More than one-third of the approximately two million people entering publicly funded substance abuse treatment in the United States do not complete treatment. Additionally, racial and ethnic minorities with addiction disorders, who constitute approximately 40 percent of the admissions in publicly funded substance abuse treatment programs, may be particularly at risk for poor outcomes. Using national data, we found that blacks and Hispanics were 3.5-8.1 percentage points less likely than whites to complete treatment for alcohol and drugs, and Native Americans were 4.7 percentage points less likely to complete alcohol treatment. Only Asian Americans fared better than whites for both types of treatment.
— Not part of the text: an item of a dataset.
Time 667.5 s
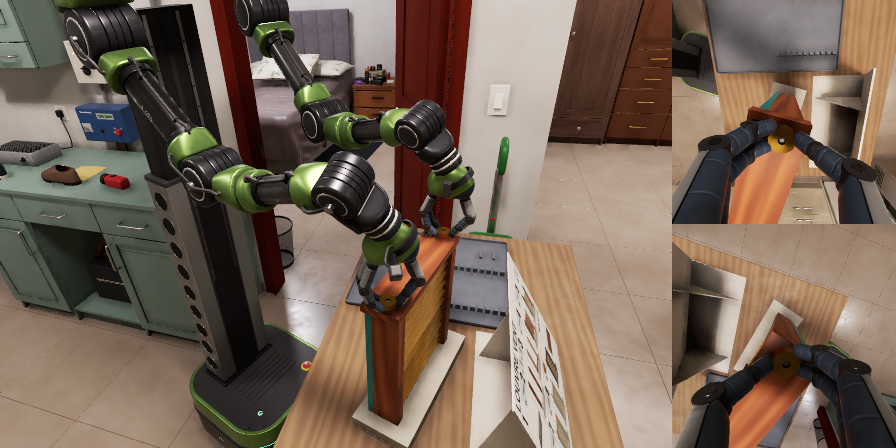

Completion disparities for blacks and Hispanics were largely explained by differences in socioeconomic status and, in particular, greater unemployment and housing instability. However, the alcohol treatment disparity for Native Americans was not explained by socioeconomic or treatment variables, a finding that warrants further investigation. The Affordable Care Act could reduce financial barriers to treatment for minorities, but further steps, such as increased Medicaid funding for residential treatment and better cultural training for providers, would improve the likelihood of completing treatment and increase treatment providers' cultural competence.

译文

:在美国,约有200万人接受公共资助的药物滥用治疗,其中超过三分之一的人没有完成治疗。此外,患有成瘾性疾病的种族和少数民族大约占公共资助的药物滥用治疗计划中入院人数的40%,可能特别容易遭受不良后果的威胁。使用国家数据,我们发现黑人和西班牙裔美国人完成酒精和毒品治疗的可能性比白人低3.5-8.1个百分点,而美洲原住民完成酒精治疗的可能性降低了4.7个百分点。在这两种治疗方式中,只有亚裔美国人的表现要好于白人。黑人和西班牙裔人的完成差距主要是由于社会经济地位的差异,尤其是失业率上升和住房不稳定造成的。但是,没有通过社会经济或治疗变量来解释美国原住民在酒精治疗方面的差异,这一发现值得进一步研究。 《平价医疗法案》可以减少对少数群体进行治疗的经济障碍,但是进一步的措施,例如增加用于住院治疗的医疗补助资金以及对提供者的文化培训,将增加完成治疗的可能性,并提高治疗提供者的文化能力。